Mary Walker not only got her medical degree in 1855, but found it much easier to do her work dressed smartly in men’s trousers and tailored jacket. She was not accepted in the Union Army at first, but as an unpaid hospital volunteer, she tended the Civil War sick and wounded in Washington, D.C., and field hospitals. She was finally commissioned in late 1863, then captured and imprisoned by the Confederates. She was exchanged for a Confederate officer, and in 1866, she was given the Medal of Honor, the first and only woman to receive it. Harness tries valiantly to work this complicated story into one comprehensible for the early grades, but it makes for some difficult phrasing.
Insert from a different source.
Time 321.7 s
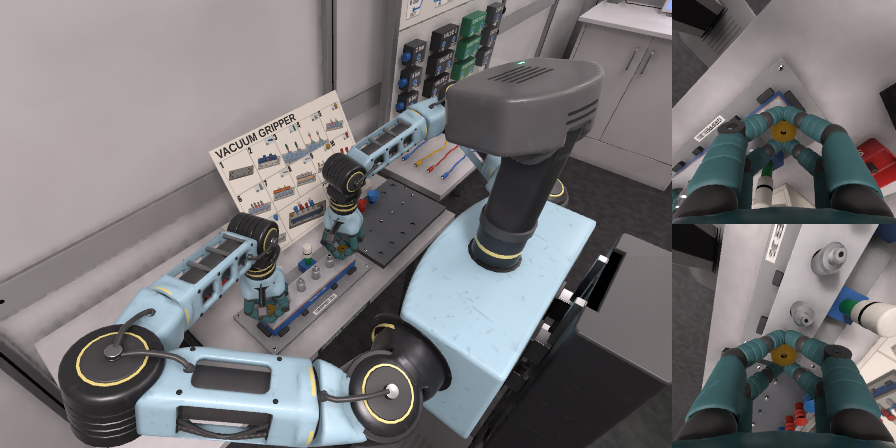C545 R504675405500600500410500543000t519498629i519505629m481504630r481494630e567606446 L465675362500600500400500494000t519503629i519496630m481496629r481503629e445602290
Calling her, as some did, a “pesky camp follower” has very negative implications that adults, at least, will get. “Many Americans, especially in the South, firmly believed that enslaving people from Africa was a normal thing to do,” is an awkward encapsulation of the reason for the Civil War. Molinari’s images are richly colored and drawn in an old-fashioned but very compatible style and do a lot toward fleshing out the text.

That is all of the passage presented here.